2017年夏の運転開始に向けて東武鉄道が進めているSL列車復活プロジェクト。その列車に使用される客車が2016年9月から10月にかけて、JR四国の多度津駅から東武鉄道の南栗橋車両管区まで鉄道で輸送されました。

今年12月にはJR東日本からディーゼル機関車を受け入れ

 東武鉄道は2016年10月5日(水)、SL列車復活運転プロジェクトに使用するJR四国の客車全6両が南栗橋車両管区(埼玉県久喜市)に到着したと発表しました。

 客車は9月28日(水)にJR四国の多度津駅(香川県多度津町)を出発。瀬戸大橋を渡り、山陽本線や東海道本線などを経て、翌29日(木)には熊谷貨物ターミナル(埼玉県熊谷市)に到着しました。

 10月3日(月)、6両のうち「スハフ14-5」「オロ12-5」「オロ12-10」の3両が熊谷貨物ターミナルを出発し秩父鉄道の羽生駅(埼玉県羽生市)へ。4日(火)にはこの3両が羽生駅の連絡線から東武線に入り、南栗橋車両管区に到着しました。

 残り3両の「スハフ14-1」「オハ14-1」「オハフ15-1」も、1日ずれる形で4日(火)に熊谷貨物ターミナルを出発し、翌5日(水)、南栗橋車両管区に入っています。

 計画されているSL列車は、蒸気機関車(SL)が車掌車1両と客車3両を牽引(けんいん)し、ディーゼル機関車がそれを補助する編成です。座席定員数はおよそ200席。2017年夏から、東武鬼怒川線の下今市〜鬼怒川温泉間12.4kmで、土休日を中心に年間最大140日ほど(1日3往復程度)が運転される予定です。

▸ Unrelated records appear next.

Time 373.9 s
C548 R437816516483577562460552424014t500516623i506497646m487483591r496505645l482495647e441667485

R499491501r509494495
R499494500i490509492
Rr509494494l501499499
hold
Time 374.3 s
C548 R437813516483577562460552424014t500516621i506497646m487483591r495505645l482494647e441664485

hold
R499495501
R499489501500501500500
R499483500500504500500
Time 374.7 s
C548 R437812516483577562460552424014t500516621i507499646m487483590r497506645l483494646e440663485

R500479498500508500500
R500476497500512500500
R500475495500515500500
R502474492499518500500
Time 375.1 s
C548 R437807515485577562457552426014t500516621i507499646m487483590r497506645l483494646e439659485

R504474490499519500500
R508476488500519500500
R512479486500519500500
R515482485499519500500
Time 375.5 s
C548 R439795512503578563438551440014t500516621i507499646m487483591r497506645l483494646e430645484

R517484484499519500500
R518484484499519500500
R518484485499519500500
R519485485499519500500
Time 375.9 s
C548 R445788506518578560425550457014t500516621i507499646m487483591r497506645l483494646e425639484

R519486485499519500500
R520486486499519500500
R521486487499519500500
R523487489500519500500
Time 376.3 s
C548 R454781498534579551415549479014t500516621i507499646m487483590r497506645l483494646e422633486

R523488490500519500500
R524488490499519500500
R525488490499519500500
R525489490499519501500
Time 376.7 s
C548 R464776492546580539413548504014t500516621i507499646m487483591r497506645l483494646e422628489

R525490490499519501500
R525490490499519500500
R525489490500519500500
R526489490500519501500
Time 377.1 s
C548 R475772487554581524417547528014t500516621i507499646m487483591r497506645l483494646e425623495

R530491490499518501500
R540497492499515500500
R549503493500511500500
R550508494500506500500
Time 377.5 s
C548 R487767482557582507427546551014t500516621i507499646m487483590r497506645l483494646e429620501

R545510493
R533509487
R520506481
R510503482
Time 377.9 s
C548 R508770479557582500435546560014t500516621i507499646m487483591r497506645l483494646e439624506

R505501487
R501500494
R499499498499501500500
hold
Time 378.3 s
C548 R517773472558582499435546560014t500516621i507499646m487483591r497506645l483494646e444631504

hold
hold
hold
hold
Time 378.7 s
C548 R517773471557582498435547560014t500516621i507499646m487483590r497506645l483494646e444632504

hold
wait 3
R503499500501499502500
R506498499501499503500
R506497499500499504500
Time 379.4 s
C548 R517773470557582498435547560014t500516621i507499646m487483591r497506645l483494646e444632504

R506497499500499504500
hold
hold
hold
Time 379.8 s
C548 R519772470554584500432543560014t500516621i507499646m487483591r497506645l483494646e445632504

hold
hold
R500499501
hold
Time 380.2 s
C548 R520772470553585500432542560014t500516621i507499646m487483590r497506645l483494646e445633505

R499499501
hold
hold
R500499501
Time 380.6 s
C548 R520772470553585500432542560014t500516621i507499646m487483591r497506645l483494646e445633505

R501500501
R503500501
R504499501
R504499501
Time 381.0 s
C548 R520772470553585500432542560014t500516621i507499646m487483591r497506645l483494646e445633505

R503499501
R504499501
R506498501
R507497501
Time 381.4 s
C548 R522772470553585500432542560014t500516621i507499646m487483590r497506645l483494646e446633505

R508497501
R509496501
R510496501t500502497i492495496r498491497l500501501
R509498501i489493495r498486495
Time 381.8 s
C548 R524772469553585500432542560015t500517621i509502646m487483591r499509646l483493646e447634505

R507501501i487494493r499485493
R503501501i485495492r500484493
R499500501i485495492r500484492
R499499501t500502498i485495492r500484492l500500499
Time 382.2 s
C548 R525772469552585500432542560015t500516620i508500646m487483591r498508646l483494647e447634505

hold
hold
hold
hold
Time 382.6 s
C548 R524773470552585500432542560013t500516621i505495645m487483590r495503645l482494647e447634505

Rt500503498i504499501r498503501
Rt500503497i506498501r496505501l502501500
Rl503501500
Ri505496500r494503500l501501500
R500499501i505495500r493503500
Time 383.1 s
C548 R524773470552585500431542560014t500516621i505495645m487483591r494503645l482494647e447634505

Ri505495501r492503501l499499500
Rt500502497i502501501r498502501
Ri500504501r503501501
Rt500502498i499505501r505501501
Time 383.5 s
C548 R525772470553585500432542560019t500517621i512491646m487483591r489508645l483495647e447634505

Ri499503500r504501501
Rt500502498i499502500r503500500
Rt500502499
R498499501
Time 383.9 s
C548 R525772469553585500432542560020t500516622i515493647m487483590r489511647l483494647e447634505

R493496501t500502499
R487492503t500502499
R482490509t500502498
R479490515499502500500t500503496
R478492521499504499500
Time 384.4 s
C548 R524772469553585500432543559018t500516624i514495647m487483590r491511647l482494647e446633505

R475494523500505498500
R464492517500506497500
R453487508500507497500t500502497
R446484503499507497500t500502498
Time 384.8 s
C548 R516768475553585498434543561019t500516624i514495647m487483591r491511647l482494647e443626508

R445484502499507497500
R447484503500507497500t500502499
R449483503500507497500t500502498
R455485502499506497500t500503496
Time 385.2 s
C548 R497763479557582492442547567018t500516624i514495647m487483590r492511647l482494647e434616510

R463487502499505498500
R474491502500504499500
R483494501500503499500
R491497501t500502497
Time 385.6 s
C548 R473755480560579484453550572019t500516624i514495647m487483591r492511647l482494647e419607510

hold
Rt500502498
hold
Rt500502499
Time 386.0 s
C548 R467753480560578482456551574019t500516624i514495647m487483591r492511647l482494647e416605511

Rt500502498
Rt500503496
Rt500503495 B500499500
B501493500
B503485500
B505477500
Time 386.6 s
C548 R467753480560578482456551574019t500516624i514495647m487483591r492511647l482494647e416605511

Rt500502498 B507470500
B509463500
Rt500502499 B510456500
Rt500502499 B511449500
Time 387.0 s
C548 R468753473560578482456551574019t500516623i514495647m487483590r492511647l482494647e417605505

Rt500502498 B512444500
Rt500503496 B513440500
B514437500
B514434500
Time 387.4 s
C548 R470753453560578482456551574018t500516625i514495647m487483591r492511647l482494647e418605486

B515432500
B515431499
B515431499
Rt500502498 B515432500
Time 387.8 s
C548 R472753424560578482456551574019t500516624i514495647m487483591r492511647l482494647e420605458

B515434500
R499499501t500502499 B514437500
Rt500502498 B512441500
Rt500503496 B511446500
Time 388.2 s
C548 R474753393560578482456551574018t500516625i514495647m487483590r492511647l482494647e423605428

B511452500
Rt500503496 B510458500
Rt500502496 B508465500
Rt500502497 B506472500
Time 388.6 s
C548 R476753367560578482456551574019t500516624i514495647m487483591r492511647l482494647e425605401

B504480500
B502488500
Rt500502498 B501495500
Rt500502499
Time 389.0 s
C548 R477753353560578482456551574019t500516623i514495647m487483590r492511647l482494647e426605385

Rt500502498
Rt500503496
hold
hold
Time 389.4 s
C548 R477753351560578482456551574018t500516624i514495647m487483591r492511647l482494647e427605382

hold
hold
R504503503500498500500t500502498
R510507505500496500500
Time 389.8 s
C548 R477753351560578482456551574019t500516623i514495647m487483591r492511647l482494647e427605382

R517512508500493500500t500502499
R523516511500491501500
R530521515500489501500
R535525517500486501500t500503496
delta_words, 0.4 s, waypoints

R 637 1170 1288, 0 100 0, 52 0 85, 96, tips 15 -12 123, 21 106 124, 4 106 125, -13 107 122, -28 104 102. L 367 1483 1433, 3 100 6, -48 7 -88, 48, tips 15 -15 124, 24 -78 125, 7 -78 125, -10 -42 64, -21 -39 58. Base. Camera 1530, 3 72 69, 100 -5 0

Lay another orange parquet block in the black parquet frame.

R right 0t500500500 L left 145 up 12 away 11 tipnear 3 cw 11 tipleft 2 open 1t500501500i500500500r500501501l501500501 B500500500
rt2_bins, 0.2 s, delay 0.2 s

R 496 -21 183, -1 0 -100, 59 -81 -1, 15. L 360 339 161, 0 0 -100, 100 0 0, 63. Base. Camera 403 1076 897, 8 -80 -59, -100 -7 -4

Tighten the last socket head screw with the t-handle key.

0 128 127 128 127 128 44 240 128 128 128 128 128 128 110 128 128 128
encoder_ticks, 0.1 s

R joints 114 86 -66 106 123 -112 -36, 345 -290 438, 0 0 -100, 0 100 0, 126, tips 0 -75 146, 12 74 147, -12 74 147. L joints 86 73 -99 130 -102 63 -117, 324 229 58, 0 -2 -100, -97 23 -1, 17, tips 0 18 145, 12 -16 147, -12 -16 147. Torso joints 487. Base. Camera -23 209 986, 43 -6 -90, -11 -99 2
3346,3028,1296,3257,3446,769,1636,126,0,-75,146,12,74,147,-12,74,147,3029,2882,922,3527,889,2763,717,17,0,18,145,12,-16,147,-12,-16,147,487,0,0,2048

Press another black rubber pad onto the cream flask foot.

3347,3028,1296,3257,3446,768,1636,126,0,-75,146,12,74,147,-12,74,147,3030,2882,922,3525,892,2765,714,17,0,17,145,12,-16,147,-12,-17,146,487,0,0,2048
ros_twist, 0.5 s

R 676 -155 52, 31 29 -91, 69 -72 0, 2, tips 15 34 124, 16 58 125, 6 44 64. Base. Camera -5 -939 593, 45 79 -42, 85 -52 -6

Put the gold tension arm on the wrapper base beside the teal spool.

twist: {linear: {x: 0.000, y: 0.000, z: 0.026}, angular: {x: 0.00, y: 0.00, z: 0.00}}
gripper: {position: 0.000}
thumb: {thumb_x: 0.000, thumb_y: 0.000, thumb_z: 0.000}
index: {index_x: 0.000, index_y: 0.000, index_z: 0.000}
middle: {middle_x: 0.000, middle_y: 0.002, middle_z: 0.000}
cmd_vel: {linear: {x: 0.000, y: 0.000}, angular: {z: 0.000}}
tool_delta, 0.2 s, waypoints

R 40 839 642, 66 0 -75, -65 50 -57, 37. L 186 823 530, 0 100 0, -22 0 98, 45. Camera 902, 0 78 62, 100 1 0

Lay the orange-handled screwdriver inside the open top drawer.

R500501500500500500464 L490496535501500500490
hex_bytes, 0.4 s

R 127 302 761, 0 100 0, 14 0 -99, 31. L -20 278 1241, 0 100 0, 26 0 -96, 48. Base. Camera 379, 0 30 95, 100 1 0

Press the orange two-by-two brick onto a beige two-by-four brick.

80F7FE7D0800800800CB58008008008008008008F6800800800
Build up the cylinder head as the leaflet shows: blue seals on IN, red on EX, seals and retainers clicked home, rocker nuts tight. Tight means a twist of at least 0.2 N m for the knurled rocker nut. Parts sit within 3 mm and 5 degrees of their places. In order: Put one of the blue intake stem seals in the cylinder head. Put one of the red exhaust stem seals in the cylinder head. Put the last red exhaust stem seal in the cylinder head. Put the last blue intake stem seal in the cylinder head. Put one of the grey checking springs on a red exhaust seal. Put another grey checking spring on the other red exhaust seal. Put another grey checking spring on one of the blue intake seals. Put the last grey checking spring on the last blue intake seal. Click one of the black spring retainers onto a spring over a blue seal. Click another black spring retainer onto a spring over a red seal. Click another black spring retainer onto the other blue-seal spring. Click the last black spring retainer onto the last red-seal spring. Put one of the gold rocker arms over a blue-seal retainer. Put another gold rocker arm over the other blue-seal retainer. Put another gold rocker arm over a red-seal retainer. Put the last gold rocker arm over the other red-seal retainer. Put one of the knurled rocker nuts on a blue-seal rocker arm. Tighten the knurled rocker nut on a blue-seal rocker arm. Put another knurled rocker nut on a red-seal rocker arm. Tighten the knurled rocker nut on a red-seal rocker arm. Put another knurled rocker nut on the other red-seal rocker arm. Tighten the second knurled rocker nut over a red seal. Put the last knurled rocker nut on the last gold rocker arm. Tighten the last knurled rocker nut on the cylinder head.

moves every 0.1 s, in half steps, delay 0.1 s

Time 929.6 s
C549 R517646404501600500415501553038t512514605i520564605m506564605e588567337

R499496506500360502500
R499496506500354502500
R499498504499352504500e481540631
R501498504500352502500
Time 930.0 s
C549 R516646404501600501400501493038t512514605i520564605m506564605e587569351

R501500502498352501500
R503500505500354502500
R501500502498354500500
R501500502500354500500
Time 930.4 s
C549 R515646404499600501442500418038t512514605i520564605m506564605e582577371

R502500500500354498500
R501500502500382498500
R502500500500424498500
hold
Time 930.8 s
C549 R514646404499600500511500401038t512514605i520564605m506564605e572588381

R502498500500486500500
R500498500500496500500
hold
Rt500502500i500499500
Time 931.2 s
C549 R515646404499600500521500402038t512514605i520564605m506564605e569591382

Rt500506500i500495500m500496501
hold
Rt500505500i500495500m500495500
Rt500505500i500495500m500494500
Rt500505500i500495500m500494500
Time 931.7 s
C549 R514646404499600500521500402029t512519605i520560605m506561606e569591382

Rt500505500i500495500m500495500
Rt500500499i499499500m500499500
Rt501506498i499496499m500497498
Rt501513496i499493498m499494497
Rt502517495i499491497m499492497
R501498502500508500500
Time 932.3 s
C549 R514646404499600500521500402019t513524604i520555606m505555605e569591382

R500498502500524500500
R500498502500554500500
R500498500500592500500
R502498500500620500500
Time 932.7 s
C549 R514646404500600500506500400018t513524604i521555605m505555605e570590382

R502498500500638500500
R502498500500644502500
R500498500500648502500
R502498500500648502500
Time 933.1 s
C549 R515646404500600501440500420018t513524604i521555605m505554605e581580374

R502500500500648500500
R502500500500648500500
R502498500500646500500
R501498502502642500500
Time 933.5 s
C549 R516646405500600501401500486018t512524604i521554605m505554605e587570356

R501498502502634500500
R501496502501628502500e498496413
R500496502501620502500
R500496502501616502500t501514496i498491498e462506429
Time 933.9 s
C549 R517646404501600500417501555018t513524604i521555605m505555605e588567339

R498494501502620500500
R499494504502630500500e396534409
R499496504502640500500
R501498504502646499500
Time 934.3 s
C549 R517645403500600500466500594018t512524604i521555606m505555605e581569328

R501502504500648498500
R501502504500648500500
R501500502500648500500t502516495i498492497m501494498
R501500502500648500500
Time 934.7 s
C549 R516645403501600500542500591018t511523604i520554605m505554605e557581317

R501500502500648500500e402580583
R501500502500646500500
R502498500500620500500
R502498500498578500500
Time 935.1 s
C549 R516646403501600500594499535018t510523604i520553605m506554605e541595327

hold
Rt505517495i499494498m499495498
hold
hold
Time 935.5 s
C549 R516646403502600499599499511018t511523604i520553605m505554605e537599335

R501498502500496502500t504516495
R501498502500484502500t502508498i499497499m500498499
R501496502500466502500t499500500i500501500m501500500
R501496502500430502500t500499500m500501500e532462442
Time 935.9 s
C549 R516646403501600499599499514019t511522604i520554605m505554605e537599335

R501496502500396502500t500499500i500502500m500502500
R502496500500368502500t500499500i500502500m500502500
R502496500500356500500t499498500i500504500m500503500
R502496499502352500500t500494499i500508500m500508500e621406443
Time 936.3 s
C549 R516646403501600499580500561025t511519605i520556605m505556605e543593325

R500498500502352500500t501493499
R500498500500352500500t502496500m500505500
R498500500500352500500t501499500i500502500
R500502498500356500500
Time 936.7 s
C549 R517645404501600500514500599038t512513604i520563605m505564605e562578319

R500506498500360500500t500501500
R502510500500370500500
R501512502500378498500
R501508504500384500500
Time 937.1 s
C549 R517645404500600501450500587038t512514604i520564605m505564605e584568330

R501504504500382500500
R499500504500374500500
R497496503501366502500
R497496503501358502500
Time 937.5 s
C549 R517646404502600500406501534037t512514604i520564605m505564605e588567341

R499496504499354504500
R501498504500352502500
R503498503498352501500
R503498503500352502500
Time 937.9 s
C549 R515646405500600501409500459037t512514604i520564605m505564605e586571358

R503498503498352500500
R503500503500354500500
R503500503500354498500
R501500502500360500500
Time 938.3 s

 C11形蒸気機関車207号機はJR北海道から、車掌車の「ヨ8634」はJR貨物から、「ヨ8709」はJR西日本からそれぞれすでに受け入れ済みで、今回のJR四国の客車6両に続き、今年12月にはJR東日本からDE10形ディーゼル機関車1099号機の受け入れが行われます。

 東武線に入った客車は、来夏の運転開始に向けて今後さまざまな整備や改修が行われます。